I have NFS shared among 30 cluster nodes. The nodes are Debian 5 and 6. The NFS server is OpenSolaris 2009. We have good hardware and a 20Gbit Infiniband network.
On the cluster nodes, fs operations are snappy but not when it comes to:
- Mutt
- Sqlite3
- An R lib. E.g.
Rscript <(echo "library(GOstats)")
They all get stuck for a few minutes after the following system calls:
fcntl(3, F_SETLK, {type=F_WRLCK, whence=SEEK_SET, start=1073741824, len=1}
orfcntl(3, F_SETLK, {type=F_RDLCK, whence=SEEK_SET, start=1073741824, len=1}
What could be the cause? How to diagnose and fix?

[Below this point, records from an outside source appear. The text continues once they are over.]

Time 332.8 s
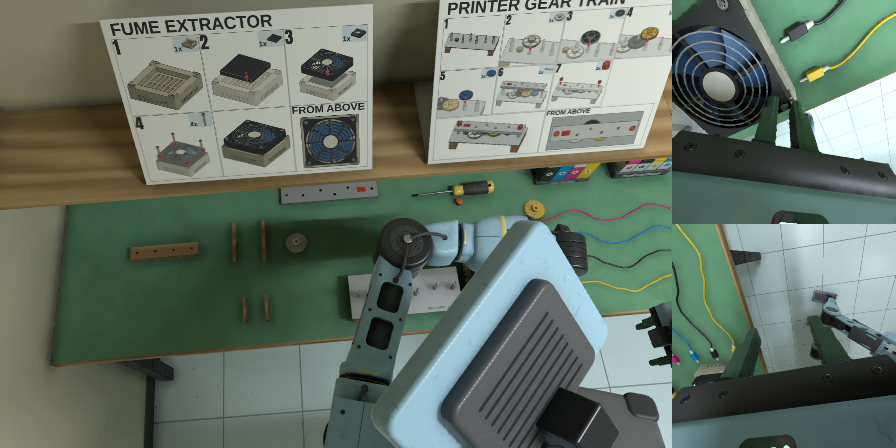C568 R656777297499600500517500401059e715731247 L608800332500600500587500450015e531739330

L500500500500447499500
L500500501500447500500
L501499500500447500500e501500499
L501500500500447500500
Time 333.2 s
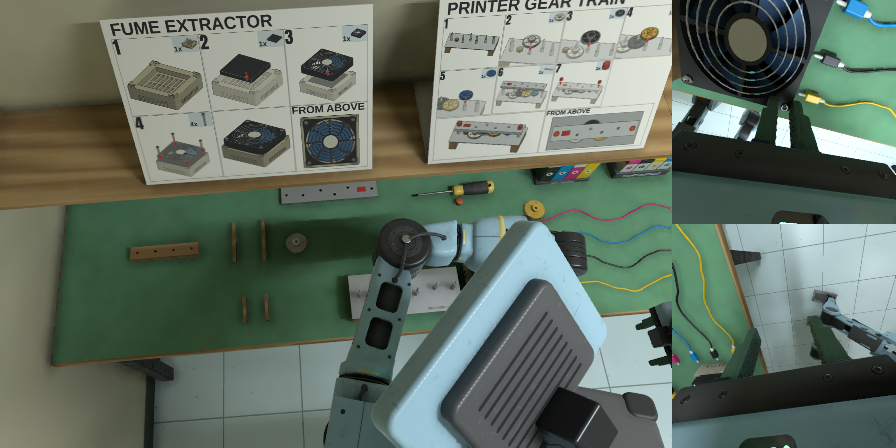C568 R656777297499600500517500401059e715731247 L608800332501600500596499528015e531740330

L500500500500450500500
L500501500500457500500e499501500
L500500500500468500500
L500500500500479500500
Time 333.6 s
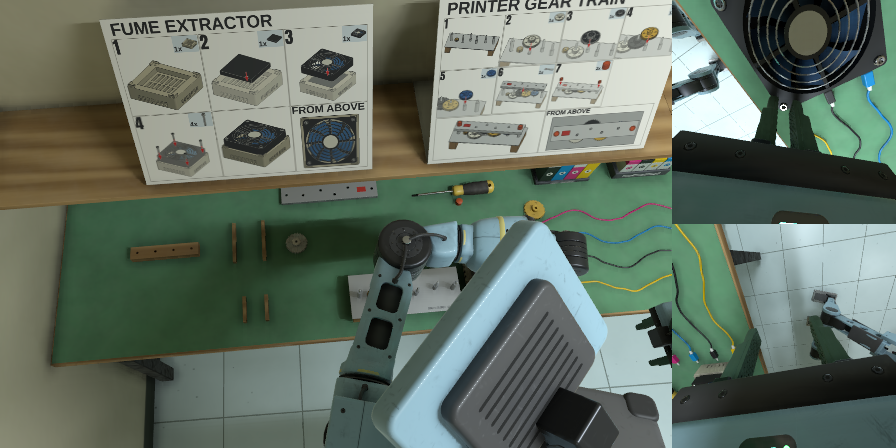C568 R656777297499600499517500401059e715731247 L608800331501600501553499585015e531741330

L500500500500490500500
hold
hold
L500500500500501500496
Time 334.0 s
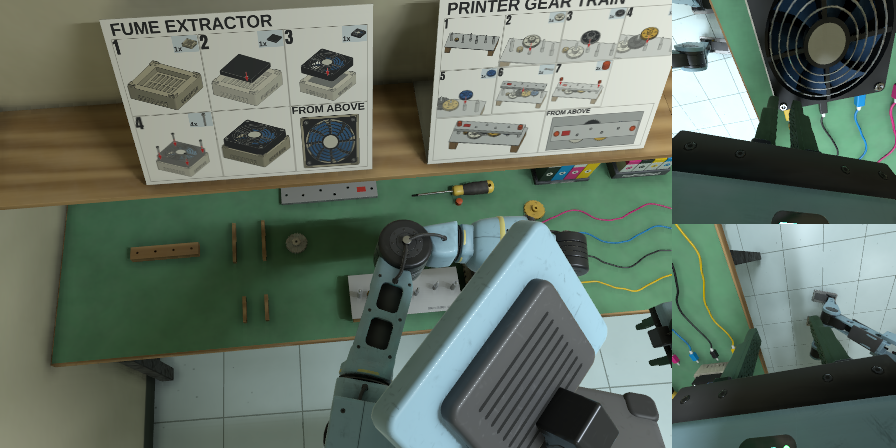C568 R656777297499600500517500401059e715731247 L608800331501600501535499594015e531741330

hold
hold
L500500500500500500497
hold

Would switching the NFS server to OpenIndiana oi_148 fix?
Those system calls acquire a lock on a file. Perhaps another process currently has a lock and your stuck processes are waiting for that lock to be released. There are some troubleshooting tips (for an older version of Solaris, but they may still be helpful) in chapter 11 of O'Reilly's Managing NFS and NIS, 2nd Edition.
See if the NFS lock service is running on the server.
Upgraded to latest OpenIndiana. The problem disappeared.